Why do some people discourage resetting?

Well, to put things in perspective, WK has 9087 items in it. 2000 reviews is fully 22% of the content on the entire site. If many of those items have been completely forgotten, then that would be like trying to learn literally hundreds of words/kanji all at once (compared to learning them the normal way through the levels, where the lessons become available to you gradually, forcing you to stagger them).

The way the SRS is set up, it’s designed around the assumption that you will be able to clear out your reviews and get them down to zero on a constant basis. The first two apprentice stages come back 4 hours later and then 8 hours later. If you have a huge pile of reviews, it’s unlikely that you’ll be able to get to those reviews in time. The longer you wait on them, the worse your accuracy will get. If you fail a higher level review, it goes back to guru. Fail a guru review, it goes back to apprentice. (For an illustration of why accuracy matters so much in terms of reducing your overall workload, see this simulation).

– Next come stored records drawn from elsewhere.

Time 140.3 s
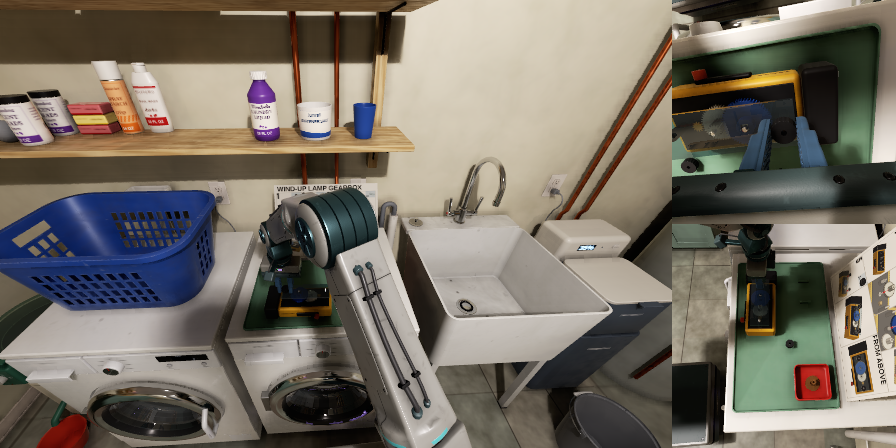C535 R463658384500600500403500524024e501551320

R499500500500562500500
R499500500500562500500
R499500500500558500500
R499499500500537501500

For most people, the apprentice items make up the majority of their daily review churn. For people working through a huge backlog, they’ll gain more and more guru and then apprentice reviews as they fail reviews on the master and enlightened items, which adds more and more clutter to the pile. Without having a way to sort through the pile so that you can knock out those lower level apprentice reviews when they come due, you’ll be at a severe disadvantage, and you could literally do reviews every day and still see zero progress in terms of overall numbers.

Which is why many people recommend using a reorder script to reorder your reviews so that lower SRS levels float to the top so that you can get those done, first, and push them up to higher levels. If you do this, you might have hundreds upon hundreds of enlightened items that you don’t even see for weeks because they’re basically locked out by the script until you’ve cleared out the lower level stuff.

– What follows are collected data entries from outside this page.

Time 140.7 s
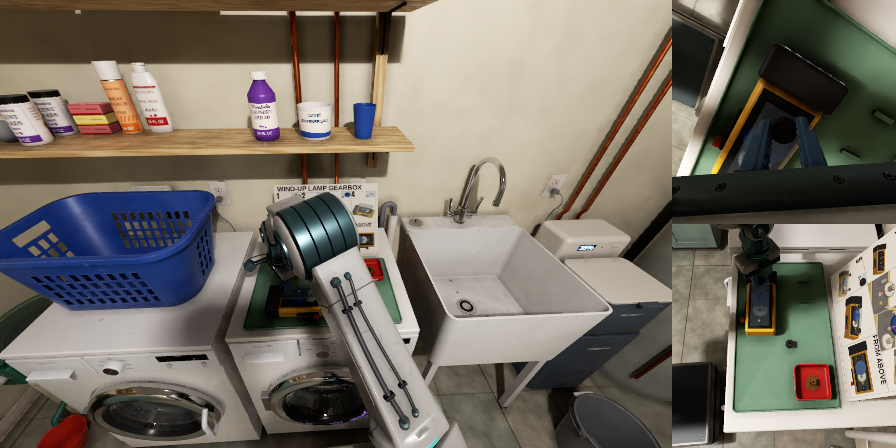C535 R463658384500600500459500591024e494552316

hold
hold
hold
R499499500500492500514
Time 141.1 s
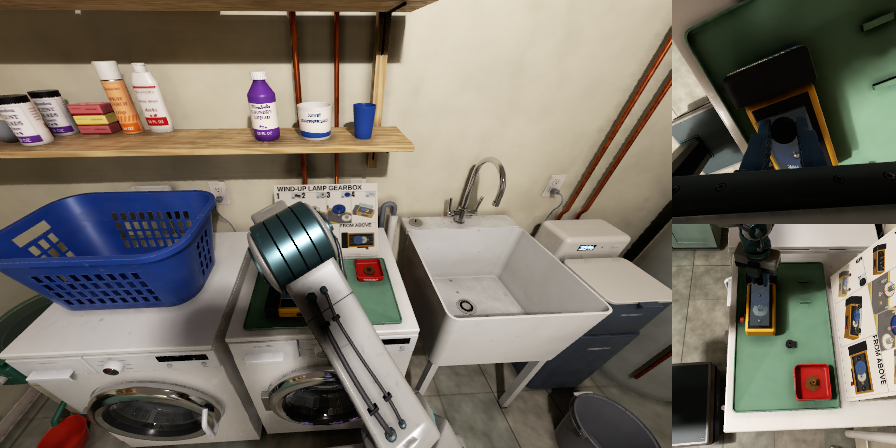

Essentially, this recreates the vanilla WK system by artificially limiting the amount of items you’re reviewing at one time, so that you have time to properly learn that set of information before adding new stuff. Trying to learn too much at once means you can’t effectively practice everything, which means it’s a lot harder to properly learn it, and you need to spend more time with it, which is vastly less efficient in the long run.

Also, if someone doesn’t study at all for a year, pretty much all of your existing apprentice reviews have been completely forgotten, and the guru reviews, too. Probably many of the master level items as well, since it has been a lot longer than a month since you’ve seen those items. Even the enlightened items will probably be tricky, because a year is a lot longer than four months. Many people in that situation would be better off just relearning from scratch all the levels where all items are at master and below (at bare minimum). If you have to relearn it anyway, might as well do it through the gated level system instead of trying to do it with zero gates (using vanilla review order), or trying to recreate the gates (using a reorder script).

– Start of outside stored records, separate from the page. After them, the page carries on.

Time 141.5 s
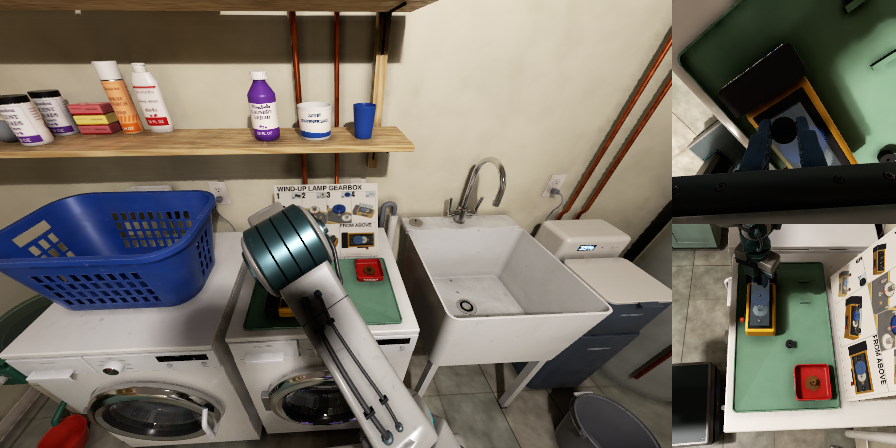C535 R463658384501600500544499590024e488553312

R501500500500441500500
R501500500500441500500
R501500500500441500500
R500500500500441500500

For an example of how a review pile can actually take you longer to get through than resetting, one user has been trying to get through a pile that is thousands upon thousands of reviews. This user reset to level 47 (from 60) in June 2021, and had 5288 reviews. Cross-referencing with my own study log, I was level 11 at the time. Over the year and a half or so since then, that user is still level 47, and I have made it to level 51.

So I have actually managed to outpace them by four levels, despite being so behind when they started working through their review pile, and I’ll likely achieve level 60 well before they reach it again (assuming I don’t fall off the wagon myself, haha). Obviously, the pace of the individual factors into this a lot, and I do in fact do more reviews daily than that user, but I’m by no means a speedrunner! Review piles are just really, really hard to work through, and it can be incredibly demoralizing to do so.

For the record, I’ve never had a review backlog myself, but I’ve read many, many accounts of others on this forum trying to get through a large review pile, and that has been enough to scare me into never wanting to go through that experience :sweat_smile:.